The repository contains the cluster structure, task plan, validation scripts, example artifacts, and documentation for how the skills should cooperate.

It is not meant to be a magic prompt. It is closer to an operating model:

  • plan the site architecture;
  • make the content machine-readable;
  • validate the live HTML;
  • monitor crawler and LLM visibility;
  • improve UX without breaking SEO;
  • record the work so it can be repeated.

The project grew out of a real use case, not a theoretical checklist. The use case was mlllm.io itself: a multilingual AI news and builder site fed by TG-NEWS, with short briefs, longform explainers, source trails, project pages, and public audit checks.

What comes next

The next layer is practical validation across more sites.

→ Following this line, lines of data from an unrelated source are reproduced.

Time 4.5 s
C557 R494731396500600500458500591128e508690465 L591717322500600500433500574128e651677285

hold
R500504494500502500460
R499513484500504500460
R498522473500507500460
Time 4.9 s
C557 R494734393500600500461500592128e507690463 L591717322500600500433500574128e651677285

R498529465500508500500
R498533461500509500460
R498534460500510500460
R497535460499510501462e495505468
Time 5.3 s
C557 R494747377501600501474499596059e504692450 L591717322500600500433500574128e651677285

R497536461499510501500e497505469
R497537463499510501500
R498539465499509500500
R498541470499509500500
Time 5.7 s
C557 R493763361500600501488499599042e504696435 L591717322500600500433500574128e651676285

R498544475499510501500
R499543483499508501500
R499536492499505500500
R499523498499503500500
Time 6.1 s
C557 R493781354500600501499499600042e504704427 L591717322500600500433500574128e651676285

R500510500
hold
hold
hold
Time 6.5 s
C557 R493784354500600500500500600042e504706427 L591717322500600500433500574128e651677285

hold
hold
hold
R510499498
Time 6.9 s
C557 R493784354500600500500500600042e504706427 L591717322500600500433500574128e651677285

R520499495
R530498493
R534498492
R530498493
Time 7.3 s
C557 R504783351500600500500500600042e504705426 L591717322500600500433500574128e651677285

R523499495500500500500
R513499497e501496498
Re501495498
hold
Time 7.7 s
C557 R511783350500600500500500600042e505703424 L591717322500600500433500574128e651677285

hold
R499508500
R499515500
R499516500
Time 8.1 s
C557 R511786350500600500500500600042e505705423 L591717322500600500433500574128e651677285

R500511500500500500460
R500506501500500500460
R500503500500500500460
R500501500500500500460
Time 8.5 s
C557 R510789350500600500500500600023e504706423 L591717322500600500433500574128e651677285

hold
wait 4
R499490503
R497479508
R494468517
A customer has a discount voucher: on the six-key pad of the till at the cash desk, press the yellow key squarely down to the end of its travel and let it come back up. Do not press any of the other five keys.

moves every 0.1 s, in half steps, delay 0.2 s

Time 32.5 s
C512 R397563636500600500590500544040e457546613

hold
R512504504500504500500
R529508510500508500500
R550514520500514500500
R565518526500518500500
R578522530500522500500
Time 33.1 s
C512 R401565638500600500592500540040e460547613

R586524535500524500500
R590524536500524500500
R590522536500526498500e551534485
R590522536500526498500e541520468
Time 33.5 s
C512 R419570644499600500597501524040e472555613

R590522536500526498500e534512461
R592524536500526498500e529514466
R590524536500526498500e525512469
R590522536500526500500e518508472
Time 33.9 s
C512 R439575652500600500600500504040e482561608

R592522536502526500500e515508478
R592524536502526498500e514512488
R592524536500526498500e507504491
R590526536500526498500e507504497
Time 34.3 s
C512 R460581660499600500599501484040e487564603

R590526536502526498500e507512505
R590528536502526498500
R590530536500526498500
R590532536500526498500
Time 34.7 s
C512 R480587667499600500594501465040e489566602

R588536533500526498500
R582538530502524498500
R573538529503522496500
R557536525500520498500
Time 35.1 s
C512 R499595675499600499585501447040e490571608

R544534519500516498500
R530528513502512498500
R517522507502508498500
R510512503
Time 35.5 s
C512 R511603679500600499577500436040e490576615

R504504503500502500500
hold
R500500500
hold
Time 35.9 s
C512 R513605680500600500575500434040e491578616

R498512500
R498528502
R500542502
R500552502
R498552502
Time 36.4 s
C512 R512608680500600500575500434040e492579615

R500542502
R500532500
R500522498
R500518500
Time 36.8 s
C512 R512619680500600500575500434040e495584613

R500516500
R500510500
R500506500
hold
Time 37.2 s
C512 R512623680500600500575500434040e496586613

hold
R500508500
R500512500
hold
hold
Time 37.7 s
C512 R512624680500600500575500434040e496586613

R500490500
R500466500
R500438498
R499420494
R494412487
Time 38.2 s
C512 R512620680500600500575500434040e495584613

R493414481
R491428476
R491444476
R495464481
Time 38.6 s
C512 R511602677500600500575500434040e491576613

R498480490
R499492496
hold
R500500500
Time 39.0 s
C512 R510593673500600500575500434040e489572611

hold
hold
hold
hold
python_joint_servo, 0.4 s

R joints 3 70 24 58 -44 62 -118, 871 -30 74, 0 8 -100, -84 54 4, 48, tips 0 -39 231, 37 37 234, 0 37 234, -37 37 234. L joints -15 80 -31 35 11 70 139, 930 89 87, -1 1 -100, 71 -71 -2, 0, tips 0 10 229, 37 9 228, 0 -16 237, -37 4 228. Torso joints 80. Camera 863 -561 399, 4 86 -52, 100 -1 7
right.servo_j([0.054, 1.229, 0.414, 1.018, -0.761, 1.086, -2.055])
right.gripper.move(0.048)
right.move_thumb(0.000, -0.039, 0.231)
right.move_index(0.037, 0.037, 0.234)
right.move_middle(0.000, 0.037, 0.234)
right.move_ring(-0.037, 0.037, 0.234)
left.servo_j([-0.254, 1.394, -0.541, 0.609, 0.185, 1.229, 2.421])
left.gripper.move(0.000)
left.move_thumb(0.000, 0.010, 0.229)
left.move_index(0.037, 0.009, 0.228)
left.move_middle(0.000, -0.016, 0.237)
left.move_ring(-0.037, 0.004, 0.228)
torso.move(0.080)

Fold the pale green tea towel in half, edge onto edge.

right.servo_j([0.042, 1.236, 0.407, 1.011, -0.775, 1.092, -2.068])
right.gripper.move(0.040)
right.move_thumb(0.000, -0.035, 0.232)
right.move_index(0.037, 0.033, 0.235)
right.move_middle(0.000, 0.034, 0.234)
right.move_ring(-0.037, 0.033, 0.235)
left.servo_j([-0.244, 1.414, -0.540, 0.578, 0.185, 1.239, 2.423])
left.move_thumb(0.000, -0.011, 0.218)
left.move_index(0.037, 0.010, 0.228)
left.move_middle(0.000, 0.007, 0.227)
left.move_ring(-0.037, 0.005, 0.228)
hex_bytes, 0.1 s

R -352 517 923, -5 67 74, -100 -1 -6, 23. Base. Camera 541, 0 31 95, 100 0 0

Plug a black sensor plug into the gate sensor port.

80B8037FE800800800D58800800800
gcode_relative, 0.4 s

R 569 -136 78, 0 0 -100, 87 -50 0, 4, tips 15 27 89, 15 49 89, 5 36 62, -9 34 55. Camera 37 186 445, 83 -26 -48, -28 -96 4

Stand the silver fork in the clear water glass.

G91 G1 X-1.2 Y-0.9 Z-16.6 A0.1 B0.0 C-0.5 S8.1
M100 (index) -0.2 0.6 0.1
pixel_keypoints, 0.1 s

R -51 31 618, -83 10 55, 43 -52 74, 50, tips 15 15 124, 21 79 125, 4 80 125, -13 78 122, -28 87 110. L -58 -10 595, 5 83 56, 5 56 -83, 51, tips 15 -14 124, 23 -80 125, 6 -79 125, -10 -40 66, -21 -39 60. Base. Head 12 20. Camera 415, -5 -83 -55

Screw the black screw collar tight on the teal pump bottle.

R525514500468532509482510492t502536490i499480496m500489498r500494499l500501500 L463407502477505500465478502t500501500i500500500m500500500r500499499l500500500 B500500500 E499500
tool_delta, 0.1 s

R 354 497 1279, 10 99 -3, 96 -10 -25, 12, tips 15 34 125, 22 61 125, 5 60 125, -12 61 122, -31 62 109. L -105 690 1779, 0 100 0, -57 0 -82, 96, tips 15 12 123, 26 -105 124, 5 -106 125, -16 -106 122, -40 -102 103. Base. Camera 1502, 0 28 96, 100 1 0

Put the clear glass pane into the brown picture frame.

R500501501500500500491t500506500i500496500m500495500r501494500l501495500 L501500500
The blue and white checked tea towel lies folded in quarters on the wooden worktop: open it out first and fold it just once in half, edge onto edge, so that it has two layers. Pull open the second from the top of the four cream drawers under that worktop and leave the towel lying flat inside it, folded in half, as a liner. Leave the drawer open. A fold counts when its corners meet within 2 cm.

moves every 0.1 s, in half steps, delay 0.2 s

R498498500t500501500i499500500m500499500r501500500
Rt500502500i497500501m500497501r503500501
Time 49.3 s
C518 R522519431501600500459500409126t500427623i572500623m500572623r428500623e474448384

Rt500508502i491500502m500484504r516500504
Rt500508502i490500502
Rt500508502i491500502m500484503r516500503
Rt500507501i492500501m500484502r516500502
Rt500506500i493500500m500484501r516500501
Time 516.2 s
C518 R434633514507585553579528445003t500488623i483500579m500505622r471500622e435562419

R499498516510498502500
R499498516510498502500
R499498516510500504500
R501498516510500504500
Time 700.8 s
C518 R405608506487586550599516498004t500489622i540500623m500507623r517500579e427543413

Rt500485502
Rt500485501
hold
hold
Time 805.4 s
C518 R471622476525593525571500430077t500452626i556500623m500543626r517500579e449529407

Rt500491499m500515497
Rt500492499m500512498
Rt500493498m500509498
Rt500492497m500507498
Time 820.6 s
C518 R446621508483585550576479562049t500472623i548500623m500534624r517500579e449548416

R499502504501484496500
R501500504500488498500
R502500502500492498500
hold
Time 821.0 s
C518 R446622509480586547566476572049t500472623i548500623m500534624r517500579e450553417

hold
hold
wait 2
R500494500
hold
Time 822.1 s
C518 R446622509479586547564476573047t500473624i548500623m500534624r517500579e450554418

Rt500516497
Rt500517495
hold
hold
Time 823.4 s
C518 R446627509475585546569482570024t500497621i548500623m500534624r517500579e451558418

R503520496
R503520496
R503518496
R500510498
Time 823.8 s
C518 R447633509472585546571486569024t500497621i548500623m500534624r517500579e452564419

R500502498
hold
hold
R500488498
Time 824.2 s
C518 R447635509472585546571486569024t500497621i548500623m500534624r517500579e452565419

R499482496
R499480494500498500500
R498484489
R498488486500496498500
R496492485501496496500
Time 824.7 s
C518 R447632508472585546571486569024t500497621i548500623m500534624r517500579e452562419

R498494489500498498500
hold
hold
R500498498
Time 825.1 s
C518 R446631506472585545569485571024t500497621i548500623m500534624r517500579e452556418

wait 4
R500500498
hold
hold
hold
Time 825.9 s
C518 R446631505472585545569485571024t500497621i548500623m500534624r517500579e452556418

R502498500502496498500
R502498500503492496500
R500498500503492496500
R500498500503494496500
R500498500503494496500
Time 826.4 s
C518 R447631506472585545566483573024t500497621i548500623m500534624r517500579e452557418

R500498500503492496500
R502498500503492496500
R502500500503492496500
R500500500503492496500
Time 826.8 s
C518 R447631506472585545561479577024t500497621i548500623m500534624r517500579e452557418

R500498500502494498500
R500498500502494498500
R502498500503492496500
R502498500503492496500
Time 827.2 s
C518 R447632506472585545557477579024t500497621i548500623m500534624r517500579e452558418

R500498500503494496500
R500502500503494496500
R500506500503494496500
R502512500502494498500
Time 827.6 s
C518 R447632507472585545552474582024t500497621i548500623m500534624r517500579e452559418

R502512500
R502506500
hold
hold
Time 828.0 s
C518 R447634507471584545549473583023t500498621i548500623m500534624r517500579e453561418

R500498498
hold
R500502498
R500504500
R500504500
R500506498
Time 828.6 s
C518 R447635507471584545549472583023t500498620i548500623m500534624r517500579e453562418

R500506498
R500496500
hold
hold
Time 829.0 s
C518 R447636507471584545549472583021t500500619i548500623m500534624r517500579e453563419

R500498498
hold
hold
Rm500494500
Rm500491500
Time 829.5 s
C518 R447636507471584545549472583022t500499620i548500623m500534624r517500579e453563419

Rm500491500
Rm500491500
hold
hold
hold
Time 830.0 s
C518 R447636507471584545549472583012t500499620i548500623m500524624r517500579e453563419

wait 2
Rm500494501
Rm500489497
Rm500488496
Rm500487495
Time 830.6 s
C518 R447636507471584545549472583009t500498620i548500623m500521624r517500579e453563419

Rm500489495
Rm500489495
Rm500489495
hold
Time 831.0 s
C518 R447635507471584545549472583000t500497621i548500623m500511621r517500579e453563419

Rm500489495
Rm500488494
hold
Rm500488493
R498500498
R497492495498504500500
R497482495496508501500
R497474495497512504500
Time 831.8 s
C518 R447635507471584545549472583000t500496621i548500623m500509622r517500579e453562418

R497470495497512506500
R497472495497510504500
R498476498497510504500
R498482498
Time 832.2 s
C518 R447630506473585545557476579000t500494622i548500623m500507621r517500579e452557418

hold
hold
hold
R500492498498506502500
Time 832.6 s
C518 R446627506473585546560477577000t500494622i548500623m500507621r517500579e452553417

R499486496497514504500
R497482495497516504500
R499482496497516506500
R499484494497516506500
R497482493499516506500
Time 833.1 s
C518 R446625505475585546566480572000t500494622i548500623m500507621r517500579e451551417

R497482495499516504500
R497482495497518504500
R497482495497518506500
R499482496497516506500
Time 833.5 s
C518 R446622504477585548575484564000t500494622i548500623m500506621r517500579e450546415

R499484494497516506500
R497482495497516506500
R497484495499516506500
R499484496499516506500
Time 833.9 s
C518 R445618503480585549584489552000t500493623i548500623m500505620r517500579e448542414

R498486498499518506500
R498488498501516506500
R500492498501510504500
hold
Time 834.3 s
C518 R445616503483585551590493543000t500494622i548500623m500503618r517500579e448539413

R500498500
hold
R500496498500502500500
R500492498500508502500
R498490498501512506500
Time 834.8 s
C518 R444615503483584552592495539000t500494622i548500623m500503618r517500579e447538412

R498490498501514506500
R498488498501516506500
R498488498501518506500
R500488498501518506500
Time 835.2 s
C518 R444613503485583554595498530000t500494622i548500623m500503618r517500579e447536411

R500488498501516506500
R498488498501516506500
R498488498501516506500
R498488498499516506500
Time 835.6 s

I want the cluster to support not just "make a page better", but the whole loop:

  1. build a semantic core;
  2. design site structure and internal linking;
  3. publish crawlable pages;
  4. add schema, llms.txt, feeds, and metadata;
  5. monitor search and AI crawler access;
  6. check whether LLM systems cite the site;
  7. identify legitimate external placements;
  8. feed the results back into the task plan.

That is the point of making it a skill cluster. A serious site is not optimized by one instruction. It is improved by a coordinated system of decisions, checks, and feedback loops.

The site was the test case. The skill cluster is the attempt to make the method reusable.